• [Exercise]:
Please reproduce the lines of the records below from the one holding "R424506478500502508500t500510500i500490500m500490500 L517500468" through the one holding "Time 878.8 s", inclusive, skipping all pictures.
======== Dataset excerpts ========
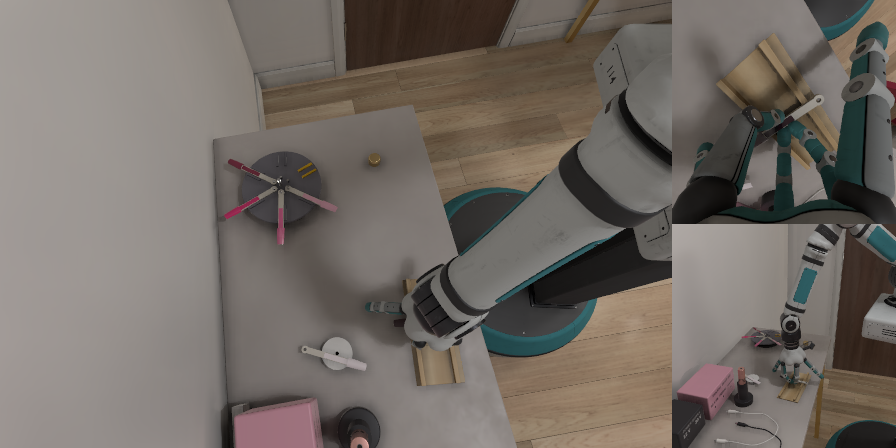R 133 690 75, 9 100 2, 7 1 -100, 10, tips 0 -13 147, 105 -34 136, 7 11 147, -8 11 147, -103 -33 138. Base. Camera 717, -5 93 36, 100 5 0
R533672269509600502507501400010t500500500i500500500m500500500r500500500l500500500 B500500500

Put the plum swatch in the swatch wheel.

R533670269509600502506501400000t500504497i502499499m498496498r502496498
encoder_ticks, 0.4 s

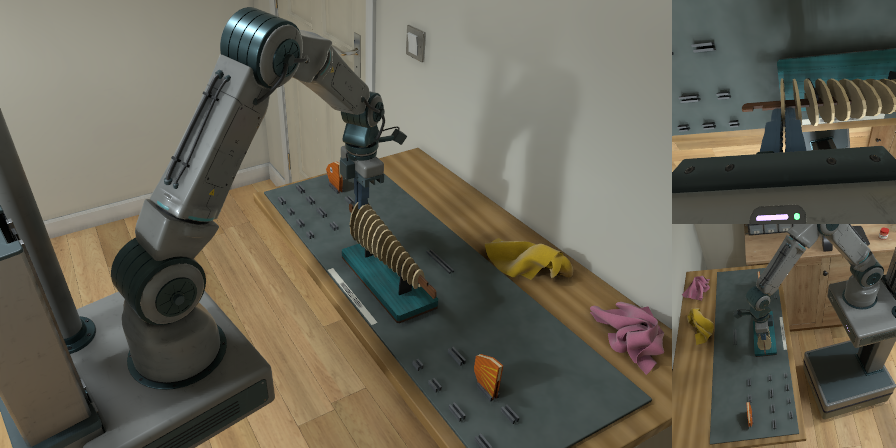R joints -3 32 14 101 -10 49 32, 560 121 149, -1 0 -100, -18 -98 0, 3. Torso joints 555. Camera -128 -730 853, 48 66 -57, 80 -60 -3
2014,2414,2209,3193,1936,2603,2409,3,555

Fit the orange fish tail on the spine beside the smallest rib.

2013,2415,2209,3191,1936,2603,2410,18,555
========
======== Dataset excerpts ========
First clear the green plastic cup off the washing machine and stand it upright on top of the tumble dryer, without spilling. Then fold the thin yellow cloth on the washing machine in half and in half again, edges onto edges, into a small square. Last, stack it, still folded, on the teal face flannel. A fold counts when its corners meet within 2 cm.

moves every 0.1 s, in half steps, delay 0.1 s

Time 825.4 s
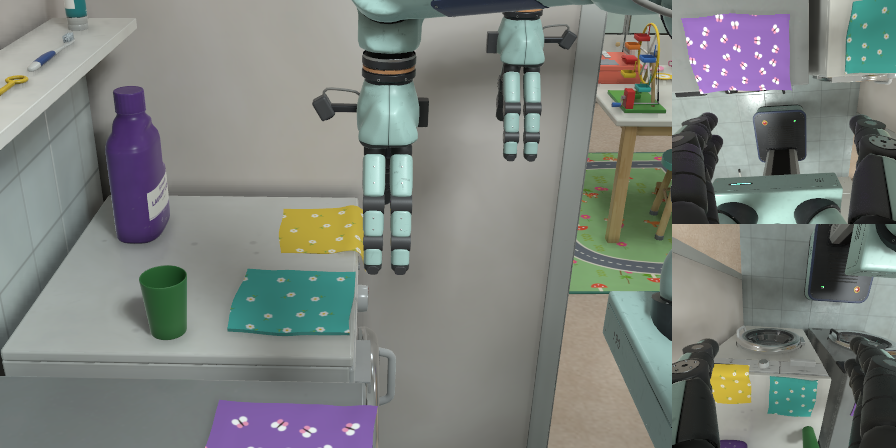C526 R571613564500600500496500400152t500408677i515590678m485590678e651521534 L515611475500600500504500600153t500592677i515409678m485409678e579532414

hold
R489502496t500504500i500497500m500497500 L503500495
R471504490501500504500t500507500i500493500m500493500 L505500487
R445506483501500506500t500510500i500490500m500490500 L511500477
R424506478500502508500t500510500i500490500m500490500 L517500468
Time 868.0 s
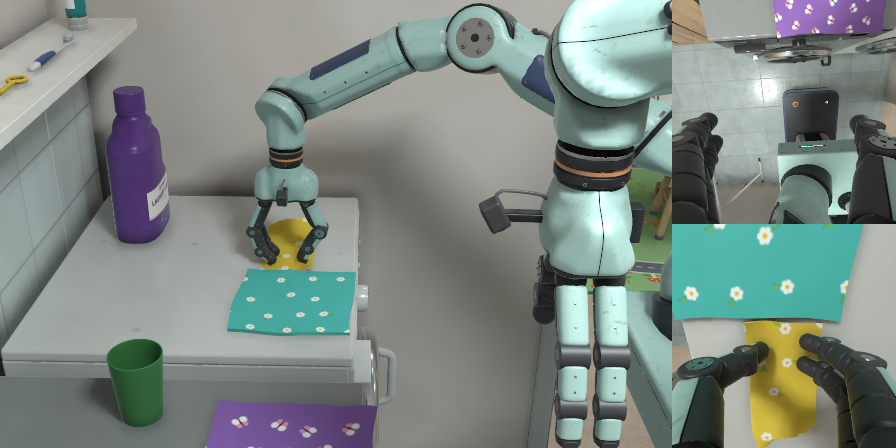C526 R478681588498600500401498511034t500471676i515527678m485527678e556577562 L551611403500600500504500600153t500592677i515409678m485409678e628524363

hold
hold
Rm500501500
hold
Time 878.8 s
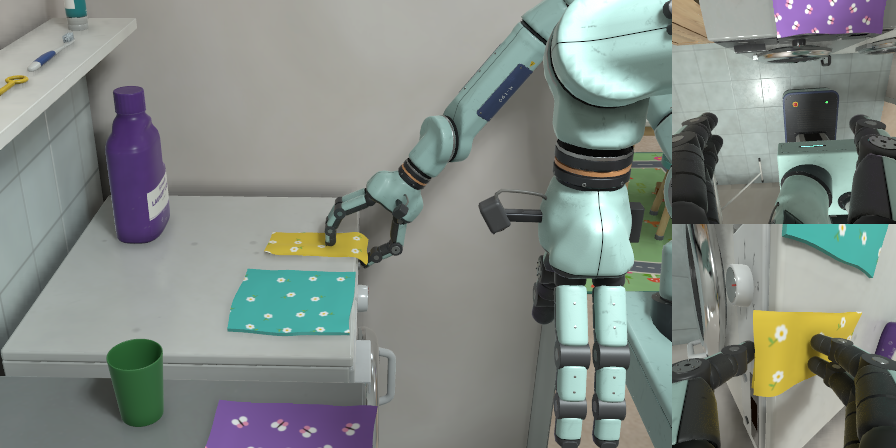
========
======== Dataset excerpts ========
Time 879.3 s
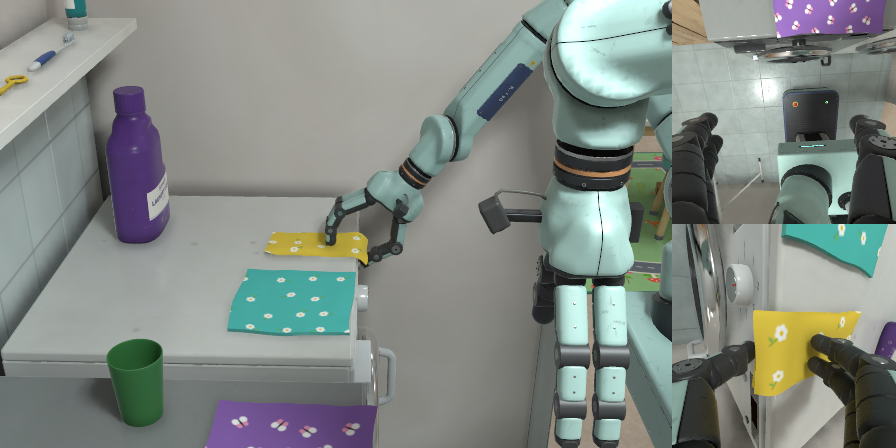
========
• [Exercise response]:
R424506478500502508500t500510500i500490500m500490500 L517500468
Time 868.0 s
C526 R478681588498600500401498511034t500471676i515527678m485527678e556577562 L551611403500600500504500600153t500592677i515409678m485409678e628524363

hold
hold
Rm500501500
hold
Time 878.8 s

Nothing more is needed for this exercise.